Hinton has a new Google tech talk “Brains, Sex, and Machine Learning“. I think that if you are into neural nets, you’ve got to watch this video. Here’s the abstract.
Recent advances in machine learning cast new light on two puzzling biological phenomena. Neurons can use the precise time of a spike to communicate a real value very accurately, but it appears that cortical neurons do not do this. Instead they send single, randomly timed spikes. This seems like a clumsy way to perform signal processing, but a recent advance in machine learning shows that sending stochastic spikes actually works better than sending precise real numbers for the kind of signal processing that the brain needs to do.
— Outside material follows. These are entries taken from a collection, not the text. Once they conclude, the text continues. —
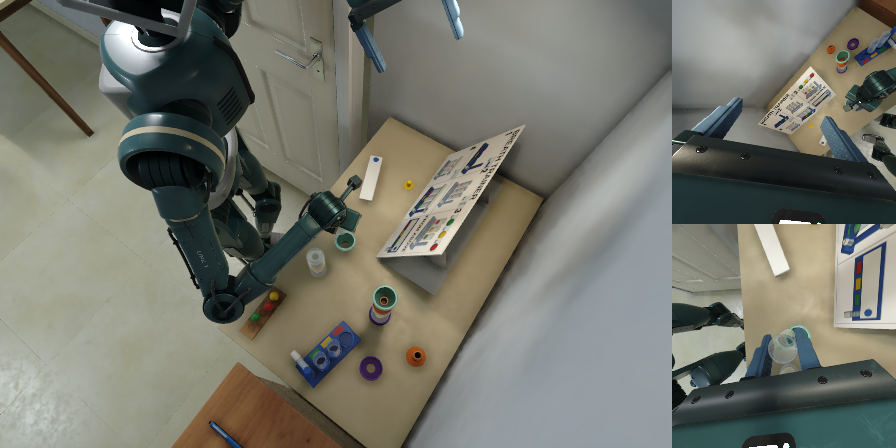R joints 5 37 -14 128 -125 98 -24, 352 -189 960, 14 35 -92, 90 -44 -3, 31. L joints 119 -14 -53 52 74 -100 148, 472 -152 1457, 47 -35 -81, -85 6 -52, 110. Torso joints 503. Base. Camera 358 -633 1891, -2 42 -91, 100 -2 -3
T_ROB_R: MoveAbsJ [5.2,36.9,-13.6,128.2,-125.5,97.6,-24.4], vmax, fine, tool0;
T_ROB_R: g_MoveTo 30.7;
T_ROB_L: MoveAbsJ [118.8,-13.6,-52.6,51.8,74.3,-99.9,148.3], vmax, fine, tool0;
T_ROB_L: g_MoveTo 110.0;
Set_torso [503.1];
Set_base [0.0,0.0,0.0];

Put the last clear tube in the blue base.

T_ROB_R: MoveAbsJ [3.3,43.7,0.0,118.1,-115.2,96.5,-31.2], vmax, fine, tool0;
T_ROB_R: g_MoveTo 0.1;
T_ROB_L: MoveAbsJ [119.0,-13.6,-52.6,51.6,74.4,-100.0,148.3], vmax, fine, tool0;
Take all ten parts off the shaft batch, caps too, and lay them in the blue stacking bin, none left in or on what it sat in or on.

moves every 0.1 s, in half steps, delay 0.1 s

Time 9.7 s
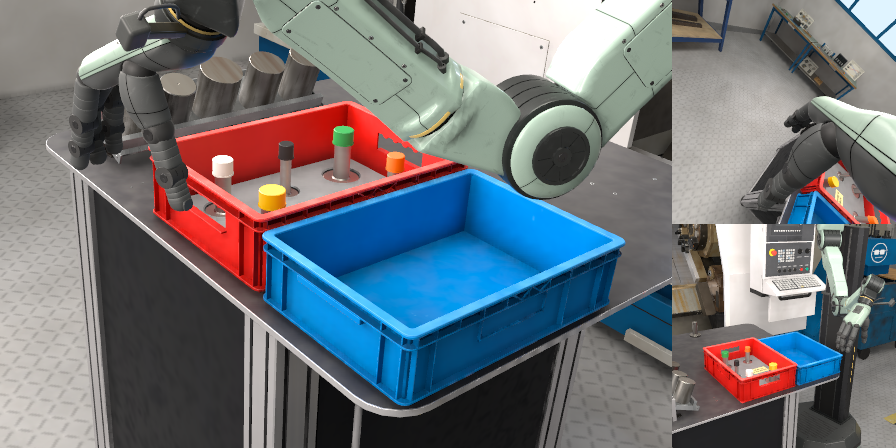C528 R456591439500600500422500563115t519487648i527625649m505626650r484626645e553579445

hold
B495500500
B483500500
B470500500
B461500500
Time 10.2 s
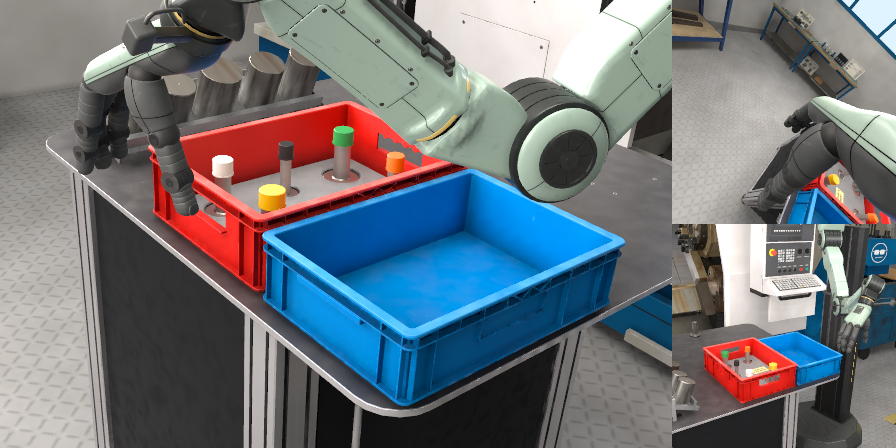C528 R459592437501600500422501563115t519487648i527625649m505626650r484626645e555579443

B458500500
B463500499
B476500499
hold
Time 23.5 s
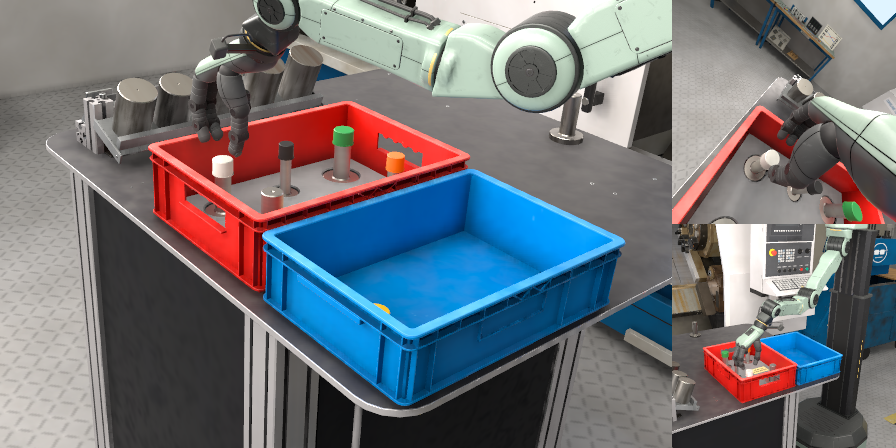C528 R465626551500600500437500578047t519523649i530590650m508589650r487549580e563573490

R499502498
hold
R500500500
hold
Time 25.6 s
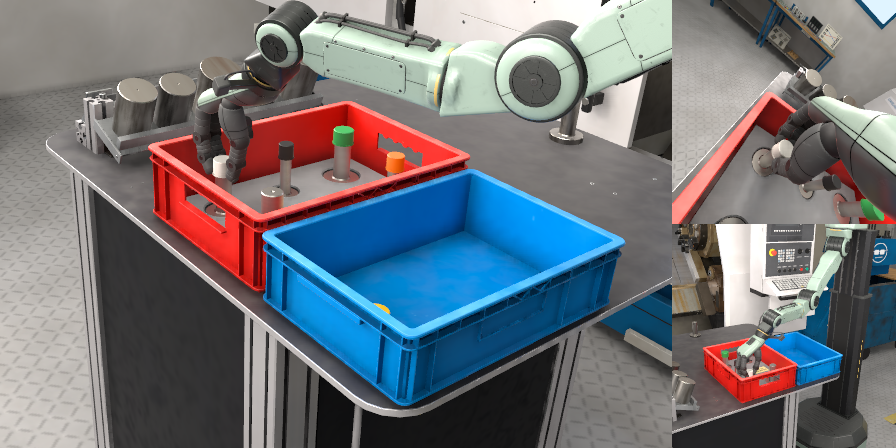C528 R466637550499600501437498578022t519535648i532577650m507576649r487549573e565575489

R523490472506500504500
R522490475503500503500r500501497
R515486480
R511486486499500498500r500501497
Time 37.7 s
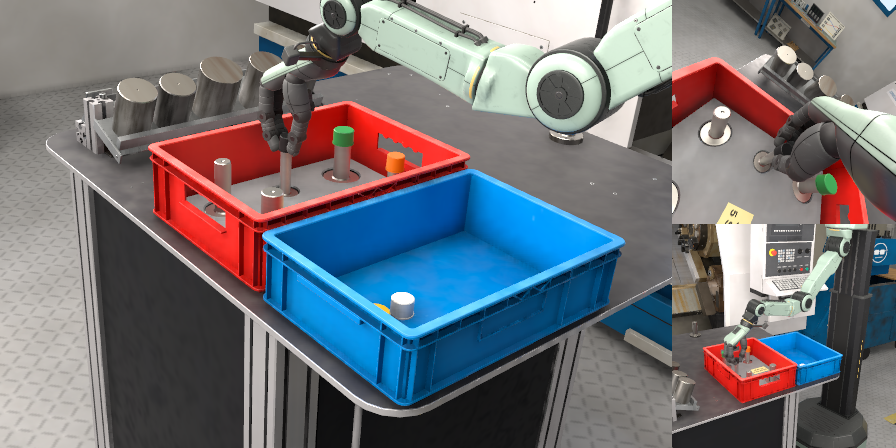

A closely related advance in machine learning provides strong support for a recently proposed theory of the function of sexual reproduction. Sexual reproduction breaks up large sets of co-adapted genes and this seems like a bad way to improve fitness. However, it is a very good way to make organisms robust to changes in their environment because it forces important functions to be achieved redundantly by multiple small sets of genes and some of these sets may still work when the environment changes. For artificial neural networks, complex co-adaptations between learned feature detectors give good performance on training data but not on new test data. Complex co-adaptations can be reduced by randomly omitting each feature detector with a probability of a half for each training case. This random “dropout” makes the network perform worse on the training data but the number of errors on the test data is typically decreased by about 10%. Nitish Srivastava, Alex Krizhevsky, Ilya Sutskever and Ruslan Salakhutdinov have shown that this leads to large improvements in speech recognition and object recognition.
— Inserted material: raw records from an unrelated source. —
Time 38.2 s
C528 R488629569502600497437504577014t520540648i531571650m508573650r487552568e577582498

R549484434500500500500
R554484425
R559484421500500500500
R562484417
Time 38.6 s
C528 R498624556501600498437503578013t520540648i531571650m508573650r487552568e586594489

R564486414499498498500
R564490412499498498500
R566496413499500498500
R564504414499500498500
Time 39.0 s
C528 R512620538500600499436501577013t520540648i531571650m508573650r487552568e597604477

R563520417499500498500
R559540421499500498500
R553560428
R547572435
Hinton has a lot of great ideas in this video including this slide on a massively parallel approach to neural nets.
And this one
And, as mentioned in the abstract, the idea of “dropouts” is very important. (Similar to denoising.)
I wonder if the idea of dropouts can be applied to create more robust Bayesian networks / Probabilistic Graphical Models. Maybe the same effect can be achieved by introducing a bias (regularization) against connections between edges (similar to the idea of sparsity).